One of the few things you can do right now is get outside and enjoy your local surroundings. While we know you’ve probably walked through the same park hundreds of times at this point, there are ways to make your usually mundane daily exercise into something special. “My family in northern Scotland have been celebrating by going out skating and skiing,” says Roxburgh. “When I saw it was going to be snowing in London I started looking up luxury toboggans. What could be more special than sledging on Primrose Hill?” While we wouldn’t normally suggest relying upon the Great British weather for event success, when it does throw you something unusual like a snow day, get out there and enjoy it.

Give your home a refresh

You can throw as much money as you like at your event but that won’t change the fact that it’s at home, where you’ve been every day for the past 10 months – which does tend to take the shine off things a little. Sadly this can’t be helped but Roxburgh does have some creative ideas for switching things up. “Rearranging furniture is a great way to make rooms feel different,” he says. “If your event is a wedding or anniversary you should also find a good florist. Once you’ve filled your home with candles and flowers it will feel like a completely different place.”

Pick a theme

Food is the centrepiece of many a special occasion, and while there are plenty of restaurants ready and waiting to deliver a fine dining feast to your door, it’s up to you to take your cuisine of choice and run with it. “I’ve recently discovered a catering company called Rocket which does a monthly online cook-along,” says Roxburgh. “They send you all the ingredients for a meal for two and then show you how to prepare it. Each month is a different theme – a friend was turning 80 recently and I sent them four boxes so they and their family could cook a Nordic meal with reindeer and trout and themed cocktails. It’s a very, very enjoyable way to spend an evening.”

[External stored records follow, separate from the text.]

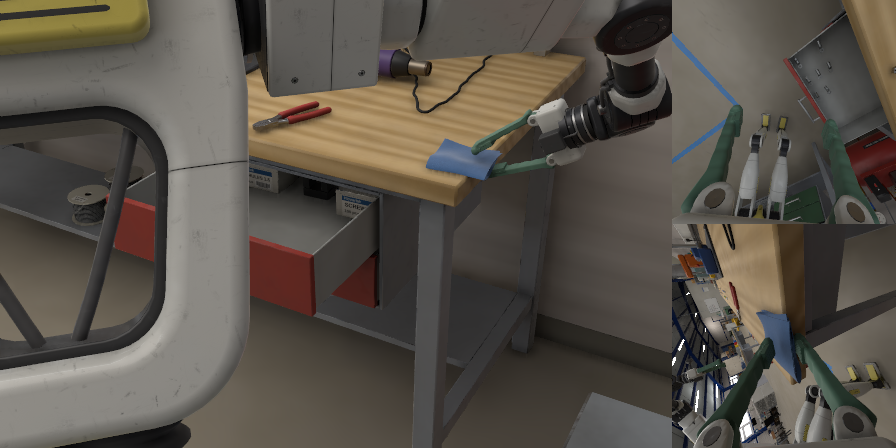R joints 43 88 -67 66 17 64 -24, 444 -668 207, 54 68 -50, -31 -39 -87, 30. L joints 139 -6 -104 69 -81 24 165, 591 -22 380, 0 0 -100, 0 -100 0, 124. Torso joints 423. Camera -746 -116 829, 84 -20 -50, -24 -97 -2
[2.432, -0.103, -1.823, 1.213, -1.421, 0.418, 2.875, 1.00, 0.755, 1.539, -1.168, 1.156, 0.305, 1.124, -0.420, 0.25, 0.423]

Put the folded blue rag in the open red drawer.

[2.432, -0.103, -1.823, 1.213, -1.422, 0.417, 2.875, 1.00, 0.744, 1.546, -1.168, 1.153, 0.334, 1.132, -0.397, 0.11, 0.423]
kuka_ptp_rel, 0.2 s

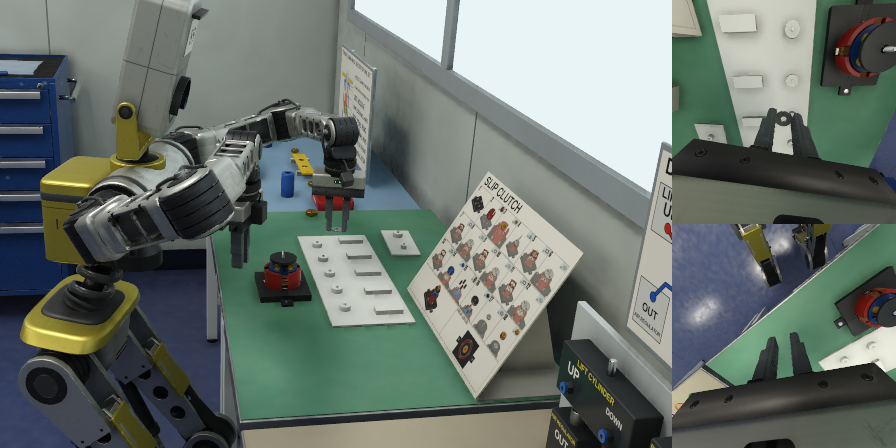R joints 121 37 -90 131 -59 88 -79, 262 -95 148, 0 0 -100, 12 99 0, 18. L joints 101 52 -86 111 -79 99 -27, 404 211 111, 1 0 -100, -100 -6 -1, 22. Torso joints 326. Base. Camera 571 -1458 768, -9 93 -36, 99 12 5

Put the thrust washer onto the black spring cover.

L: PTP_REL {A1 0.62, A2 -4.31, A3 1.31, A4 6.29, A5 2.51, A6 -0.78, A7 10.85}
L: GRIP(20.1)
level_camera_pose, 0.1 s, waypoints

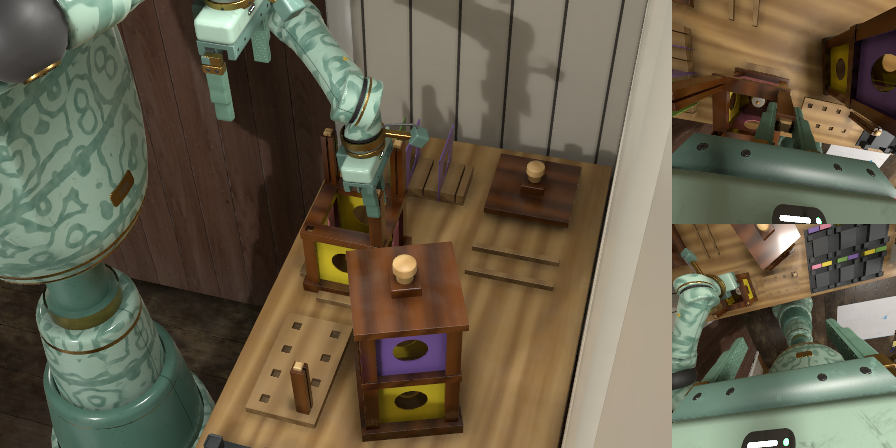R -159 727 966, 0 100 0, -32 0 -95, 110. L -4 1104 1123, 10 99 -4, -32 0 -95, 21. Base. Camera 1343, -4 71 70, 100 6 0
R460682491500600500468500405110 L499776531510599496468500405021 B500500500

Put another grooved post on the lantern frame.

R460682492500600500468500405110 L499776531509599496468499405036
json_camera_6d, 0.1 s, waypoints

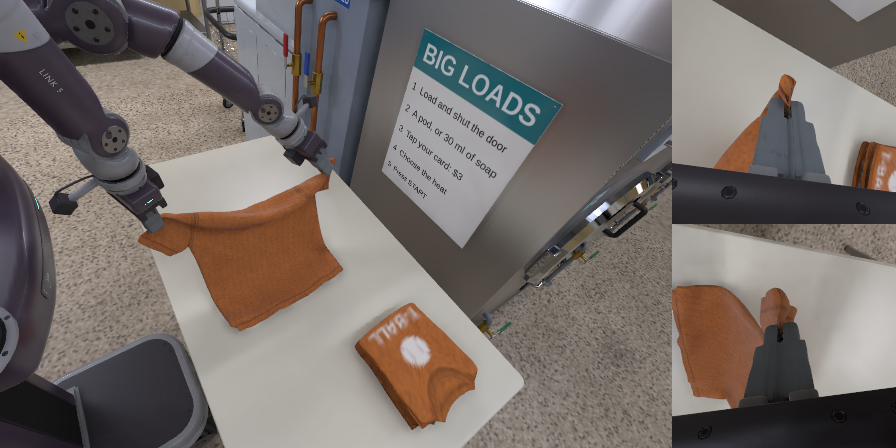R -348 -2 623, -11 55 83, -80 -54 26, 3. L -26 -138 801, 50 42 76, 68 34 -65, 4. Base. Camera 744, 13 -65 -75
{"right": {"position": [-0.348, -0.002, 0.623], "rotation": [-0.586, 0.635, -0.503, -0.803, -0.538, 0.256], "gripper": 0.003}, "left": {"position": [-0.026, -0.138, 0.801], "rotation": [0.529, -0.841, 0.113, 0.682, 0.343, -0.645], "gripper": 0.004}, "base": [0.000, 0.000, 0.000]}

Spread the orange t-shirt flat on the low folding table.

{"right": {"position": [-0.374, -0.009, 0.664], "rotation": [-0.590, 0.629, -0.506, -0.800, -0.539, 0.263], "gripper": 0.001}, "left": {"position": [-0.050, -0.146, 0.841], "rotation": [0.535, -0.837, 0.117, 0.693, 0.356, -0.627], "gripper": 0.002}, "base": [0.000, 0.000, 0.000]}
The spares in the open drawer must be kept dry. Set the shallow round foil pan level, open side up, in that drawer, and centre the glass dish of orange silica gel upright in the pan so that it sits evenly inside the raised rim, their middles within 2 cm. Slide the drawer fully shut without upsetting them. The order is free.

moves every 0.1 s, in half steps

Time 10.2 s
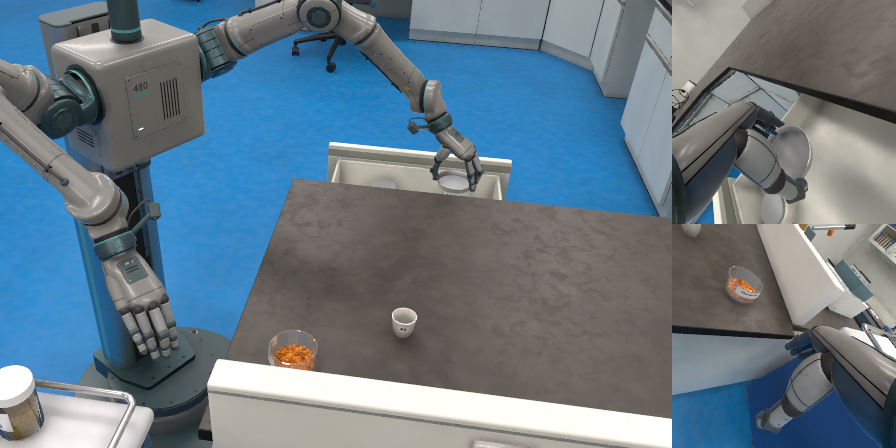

The key to elevating such a meal, Roxburgh explains, is to take the theme and create an entire evening around it. “Say the theme was Venice,” he says. “Make everything – the decorations, the music, the drinks – Venetian. You could order battery powered gondolas and put them in a trough of water down your table to turn it into the Grand Canal or put postcards and pictures of Venice everywhere. With a little imagination that could be a really fun evening.”

Remember this isn’t forever

While the thought of marking a milestone birthday or anniversary in lockdown may seem utterly depressing, Roxburgh does have some words of hope for the future. “As soon as lockdown is over people are going to go mad. The Roaring Twenties will be the theme of the year,” he says, explaining that he already has events with guest lists in the hundreds booked for the tail end of 2021.

There is also, of course, no reason you can’t have that 30th birthday party or big wedding reception once restrictions are lifted, but, Roxburgh believes, the way in which people view events has fundamentally shifted. “People’s whole perception of weddings and entertaining has changed,” he says. “People aren’t obsessed with huge parties for 300 anymore. They think parties for 20 or 30 are much nicer.” So, if your party has a guest list of just four or five, you’re well ahead of the curve.